Full diff: https://github.com/llvm/llvm-project/pull/169408.diff

2 Files Affected:

  • (modified) lldb/include/lldb/Core/Disassembler.h (+23-7)
  • (modified) lldb/source/Core/Disassembler.cpp (+79-21)
diff --git a/lldb/include/lldb/Core/Disassembler.h b/lldb/include/lldb/Core/Disassembler.h
index 5de314109b0cc..a7922d4a4f703 100644
--- a/lldb/include/lldb/Core/Disassembler.h
+++ b/lldb/include/lldb/Core/Disassembler.h
@@ -570,24 +570,40 @@ class Disassembler : public std::enable_shared_from_this<Disassembler>,
   const Disassembler &operator=(const Disassembler &) = delete;
 };
 
+/// Structured data for a single variable annotation.
+struct VariableAnnotation {
+  std::string variable_name;
+  /// Location description (e.g., "r15", "undef", "const_0").
+  std::string location_description;
+  /// Whether variable is live at this instruction.
+  bool is_live;
+  /// Register numbering scheme for location interpretation.
+  lldb::RegisterKind register_kind;
+  /// Where this annotation is valid.
+  std::optional<lldb_private::AddressRange> address_range;
+  /// Source file where variable was declared.
+  std::optional<std::string> decl_file;
+  /// Line number where variable was declared.
+  std::optional<uint32_t> decl_line;
+  /// Variable's type name.
+  std::optional<std::string> type_name;
+};
+
 /// Tracks live variable annotations across instructions and produces
 /// per-instruction "events" like `name = RDI` or `name = <undef>`.
 class VariableAnnotator {
-  struct VarState {
-    /// Display name.
-    std::string name;
-    /// Last printed location (empty means <undef>).

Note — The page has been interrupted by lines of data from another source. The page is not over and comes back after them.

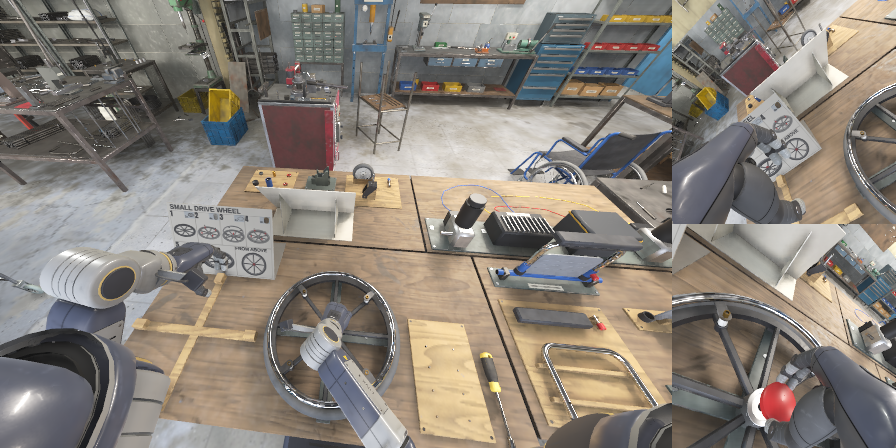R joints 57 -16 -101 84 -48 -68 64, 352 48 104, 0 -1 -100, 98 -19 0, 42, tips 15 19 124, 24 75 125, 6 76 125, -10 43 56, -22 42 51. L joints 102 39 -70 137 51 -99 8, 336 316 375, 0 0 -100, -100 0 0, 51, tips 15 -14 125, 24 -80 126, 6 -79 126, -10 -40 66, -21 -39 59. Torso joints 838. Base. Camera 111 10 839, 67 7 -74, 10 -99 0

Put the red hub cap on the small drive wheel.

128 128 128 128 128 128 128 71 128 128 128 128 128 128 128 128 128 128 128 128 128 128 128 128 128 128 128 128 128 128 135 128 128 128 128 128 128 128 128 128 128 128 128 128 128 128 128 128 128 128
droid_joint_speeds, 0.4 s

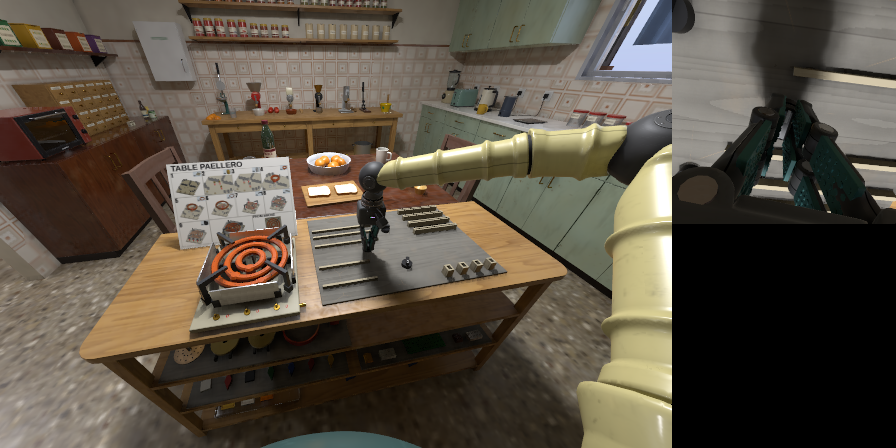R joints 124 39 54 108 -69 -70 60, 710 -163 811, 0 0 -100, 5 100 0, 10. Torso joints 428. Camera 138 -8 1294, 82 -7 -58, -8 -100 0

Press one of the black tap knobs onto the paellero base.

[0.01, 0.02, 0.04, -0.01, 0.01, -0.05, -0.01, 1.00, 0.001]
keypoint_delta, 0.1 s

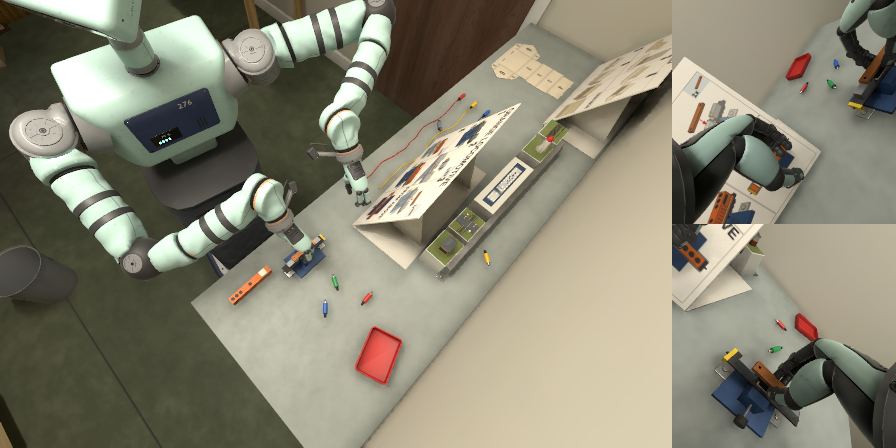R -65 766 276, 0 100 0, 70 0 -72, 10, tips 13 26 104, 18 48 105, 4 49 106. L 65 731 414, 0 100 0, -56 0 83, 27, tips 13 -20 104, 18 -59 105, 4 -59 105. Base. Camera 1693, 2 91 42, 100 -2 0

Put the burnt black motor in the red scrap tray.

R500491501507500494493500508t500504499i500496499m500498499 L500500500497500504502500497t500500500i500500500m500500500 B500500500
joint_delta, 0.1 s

-    std::string last_loc;
-  };
 
   // Live state from the previous instruction, keyed by Variable::GetID().
-  llvm::DenseMap<lldb::user_id_t, VarState> m_live_vars;
+  llvm::DenseMap<lldb::user_id_t, VariableAnnotation> m_live_vars;
 
 public:
   /// Compute annotation strings for a single instruction and update
   /// `m_live_vars`. Returns only the events that should be printed *at this
   /// instruction*.
   std::vector<std::string> Annotate(Instruction &inst);
+
+  /// Returns structured data for all variables relevant at this instruction.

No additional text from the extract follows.